Long-term capital gains, qualified dividend income, investment company taxable income, and return of capital, if any, will be allocated on a pro-rata basis to all distributions to common shareholders for the year. Based on the accounting records of the Fund currently available, the distributions paid to common shareholders in 2021 would include approximately 2% from net investment income and 98% from net capital gains on a book basis. This does not represent information for tax reporting purposes. The estimated components of each distribution are updated and provided to shareholders of record in a notice accompanying the distribution and are available on our website (www.gabelli.com). The final determination of the sources of all distributions in 2021 will be made after year end and can vary from the quarterly estimates. Shareholders should not draw any conclusions about the Fund’s investment performance from the amount of the current distribution. All individual shareholders with taxable accounts will receive written notification regarding the components and tax treatment for all 2021 distributions in early 2022 via Form 1099-DIV.

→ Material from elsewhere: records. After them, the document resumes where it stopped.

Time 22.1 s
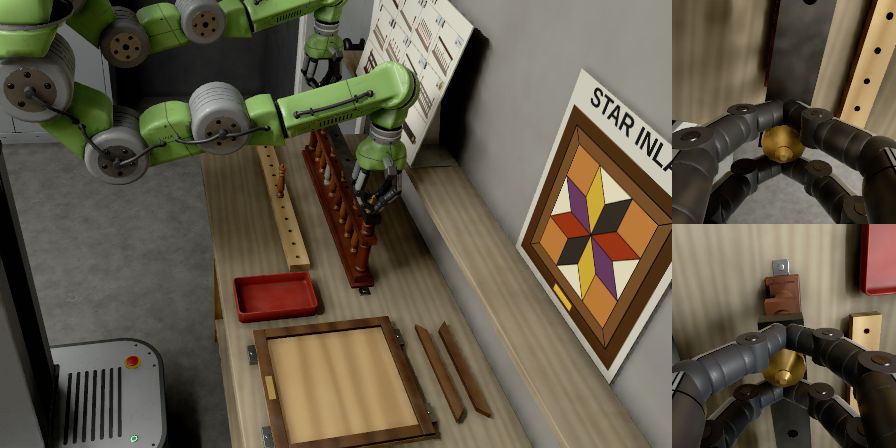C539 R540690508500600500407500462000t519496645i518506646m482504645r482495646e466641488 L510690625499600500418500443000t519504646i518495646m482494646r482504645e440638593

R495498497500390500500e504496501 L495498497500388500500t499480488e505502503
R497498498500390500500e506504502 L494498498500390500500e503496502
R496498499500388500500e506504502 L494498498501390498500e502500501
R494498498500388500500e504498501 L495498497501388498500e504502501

This press release is neither an offer to purchase nor a solicitation of an offer to sell any securities of the Fund. The solicitation and the offer to purchase common shares of the Fund will be made pursuant to an offer to purchase and related materials that the Fund intends to file with the SEC. At the time the tender offer is commenced, the Fund intends to file a Tender Offer Statement on Schedule TO containing an offer to purchase, forms of letters of transmittal and other documents relating to the tender offer. The Fund intends to mail these documents to the shareholders of the Fund. These documents will contain important information about the tender offer and shareholders of the Fund are urged to read them carefully when they become available. Investors may obtain free copies of the Tender Offer Statement and other documents (when they become available) filed with the SEC at the SEC’s web site at www.sec.gov. In addition, free copies of the Tender Offer Statement and other documents filed with the SEC may also be obtained after the commencement of the Tender Offer by directing a request to: Gabelli Funds, or by calling (800) 422-3554.

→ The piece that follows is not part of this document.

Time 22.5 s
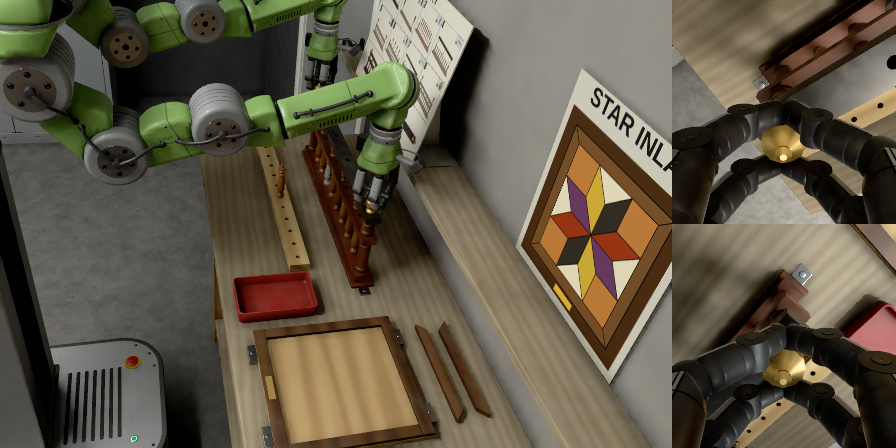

Investors should carefully consider the investment objectives, risks, charges, and expenses of the Fund before investing. More information regarding the Fund’s distribution policy and other information about the Fund is available by calling 800-GABELLI (800-422-3554) or visiting www.gabelli.com.

About Gabelli Go Anywhere Trust

The Gabelli Go Anywhere Trust is a non-diversified, closed-end management investment company whose primary investment objective is total return, consisting of capital appreciation and current income. The Fund is managed by Gabelli Funds, LLC, a subsidiary of GAMCO Investors, Inc. (NYSE:GBL).

NYSE American: GGO
CUSIP – 36250J109

FAQ

What is the cash distribution amount for GGO in June 2021?

The Gabelli Go Anywhere Trust declared a cash distribution of $0.05 per share payable on June 23, 2021.

Who is eligible for the GGO distribution?

Common shareholders of record on June 16, 2021, are eligible for the distribution.

What is the purpose of the Fifth Anniversary Tender Offer for GGO?

The Fifth Anniversary Tender Offer is intended to repurchase common shares at a price no less than 95% of their net asset value.

What could happen if GGO does not generate sufficient earnings?

If the Fund does not generate sufficient earnings, distributions may be classified as a return of capital, affecting shareholders' cost basis.

How will GGO distributions be taxed?

Distributions may be treated as long-term capital gains or qualified dividend income, subject to federal income tax rates.